Dancing on Wheels!
Sonshine Morris, an artist from Florida, USA shares with us a story about their personal experience with disability as a result of her husband’s injury and how it inspired her daughter Merry Lynn, a choreographer and dance teacher at the University of South Florida to help develop a hands-free wheelchair to allow people with disabilities to learn to dance.
Let me describe how I came to be inspired with technology as a gift graced with life and love. I am experiencing a rather atypical life which began from a fairly typical USA formative youth and family. My husband experienced the same. It was the Vietnam War years of the early 1970’s when both of us met at an avant-garde prayer meeting after questioning the value systems of basically everything (we still question almost everything!). God became a reality to us and we both were new Christians. We fell in love and married within two years.
Life does not always seem to be measured out quite fairly in a general and especially global sort of way. We always felt that, and wondered with everyone else the big “Why?” That was our beginning and the story continues in hope of never ending! When Merry Lynn was 12 years old, her dad went up to the store to buy yellow paint to finish her room design. Not five minutes from our house, two 18 year-old boys crossed the centreline and hit my husband head-on flipping his car in the air. On a respirator and brain shunt from surgery, his mangled body was somehow being kept “alive.” The thread of his being hung on comatose while he remained severely brain-injured with a broken hip, crushed knee, blind in one eye, pneumonia, paralysis and seizures. The unbelievable picture of this is all the worse as one realizes he was such a very strong-boned six foot three (6’3″) man in the prime of his life. I find it is still hard to imagine it all. He resembled a broken puppet with all the strings of life cut. And, so began our years of suffering in disability which has a ripple effect felt like that of a tsunami.

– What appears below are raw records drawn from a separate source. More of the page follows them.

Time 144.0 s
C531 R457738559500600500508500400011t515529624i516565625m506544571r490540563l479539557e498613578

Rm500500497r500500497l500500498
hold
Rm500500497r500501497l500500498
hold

We became a working embodiment to free or relieve my husband from his disability. Out of all his needs spanning over years, came incredible invention! As Merry Lynn aged, she became the design inventor of a hands-free wheelchair called the Rolling Dance Chair to allow the freedom of movement and access we wanted in both his care and for him and for those who we worked with who also had disabilities. CNN recently featured the wheelchair and work of Merry Lynn in this video:
At present, the recently patented accessible hands-free wheelchair is now in Phase Prototype 2 and soon to be in market. Other inventions are at different stages or on the drawing table. Recently, the University of South Florida documented the continuing significance of Merry Lynn’s project in reaching many people from all areas of life in this video:
The blessing of the internet has finally connected everyone globally. We really all can affect the life of someone with disability from afar. By staying linked we are working together to “get the info out.” Just last week, Merry Lynn had the privilege of meeting Aleksej Talai, who is an inspirational speaker in spite of his quad-amputee status from the explosion of an old WWII land mine in Belarus when he was sixteen. His interest in the hands-free chair is keen with enthusiasm for even dancing!
Disability affects everyone globally without regard to country, race, religion, age, sex, etc. It has taken every possible thing we are in talent, spirit, breath, and money to come up to its challenges. As it crosses all barriers, we are thankful that the global technology is gracefully crossing all barriers, too. May God bless us all and continue to grace the technology!